As for cause and effect with Aβ deposition and Alzheimer’s Disease, let’s put this into a broader perspective. Of note, no clinical attempts (i.e. via the use of medication) to lower Aβ have resulted in improvement in AD, even when the actual burden of plaques has been measured. The road is littered with failed pharmaceutical trials.
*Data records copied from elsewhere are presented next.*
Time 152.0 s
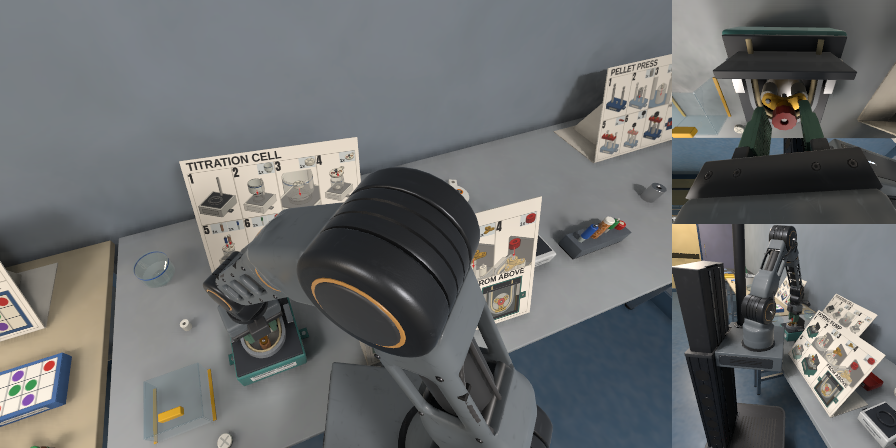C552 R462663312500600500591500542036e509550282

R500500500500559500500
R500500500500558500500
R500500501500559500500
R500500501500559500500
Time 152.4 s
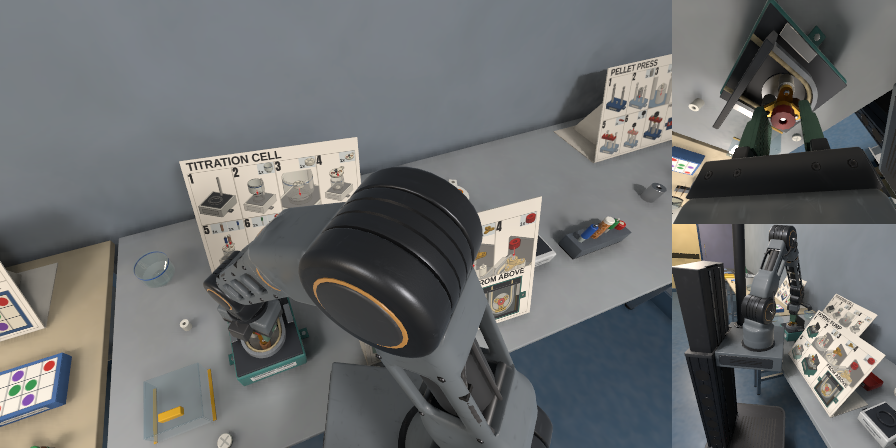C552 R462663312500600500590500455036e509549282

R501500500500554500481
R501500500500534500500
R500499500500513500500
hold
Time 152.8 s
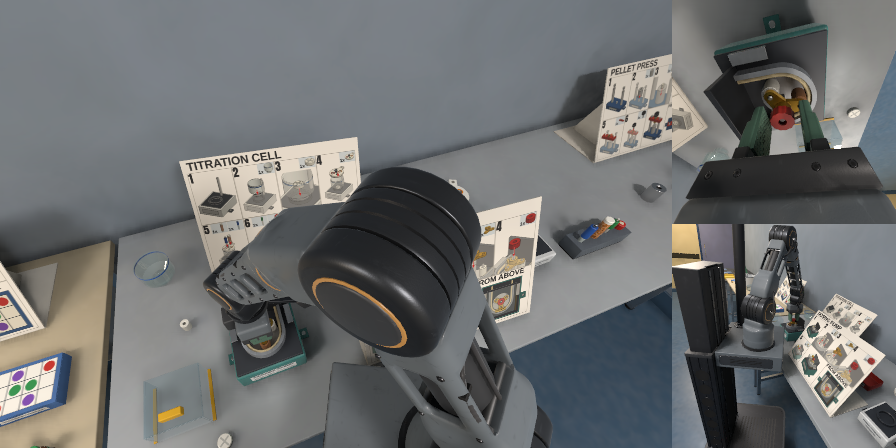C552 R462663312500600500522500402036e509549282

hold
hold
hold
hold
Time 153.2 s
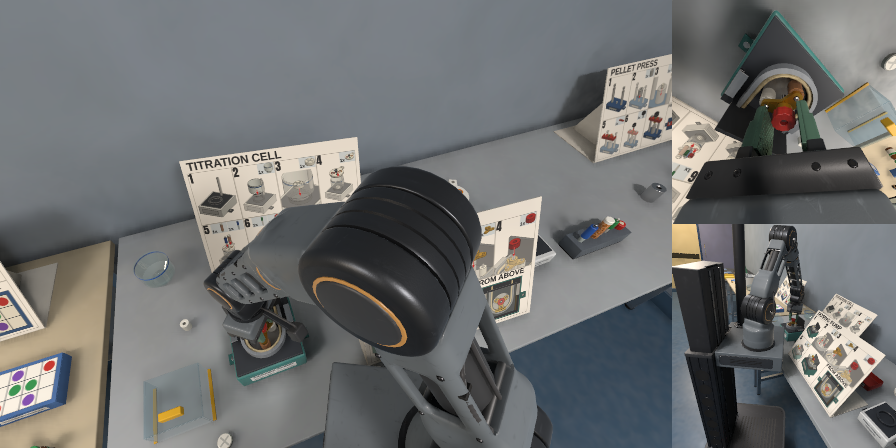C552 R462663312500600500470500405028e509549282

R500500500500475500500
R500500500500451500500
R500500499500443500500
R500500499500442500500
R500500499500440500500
It has always been the case that researchers have said that there is a strong association between Aβ plaques in the brain and AD. Based on that association, there has been a tacit jump to a causal relationship, i.e. Aβ plaques cause AD. That is the basis for decades of research on how to eliminate, reduce, prevent the accumulation of Aβ in the brain. With all the failures of clinical research in this domain, some are now questioning whether Aβ and AD are really just another example of a spurious correlation. Again, the picture looks like Figure 2. Therefore, whether or not alcohol consumption has any effect on reducing Aβ deposition, that effect may be entirely irrelevant for either prevention or mitigation of Alzheimer’s Disease.
Finally, why did the NYT report on this? A slow day at the office? Based on the journal website for the article, on Mar 14, 2020 metrics for any response to this article were: Reader Comments = 0; Media Coverage = 1. I am very much sympathetic to a reader’s comment to the original NYT online posting of this article: “In other news, a study found that umbrellas are found to cause rain.”
Thanks to Dr. Frank Rockhold for the reminder to share this link to an article in the NYT about how to read a medical publication/article. The NYT should take the advice of its own reporting! https://parenting.nytimes.com/health/medical-study-concerns
 Kim JW, Byun MS, Yi D, Lee JH, Ko K, Jeon SY, et al. (2020) Association of moderate alcohol intake with in vivo amyloid-beta deposition in human brain: A cross-sectional study. PLoS Med 17(2): e1003022.
 Ruth Peters, Jean Peters, James Warner, Nigel Beckett, Christopher Bulpitt (2008). Alcohol, dementia and cognitive decline in the elderly: a systematic review. Age and Ageing, Volume 37, Issue 5, September 2008, Pages 505–512.
 Ioannidis, J. P. A. (2013) Implausible results in human nutrition research. BMJ 347:f6698.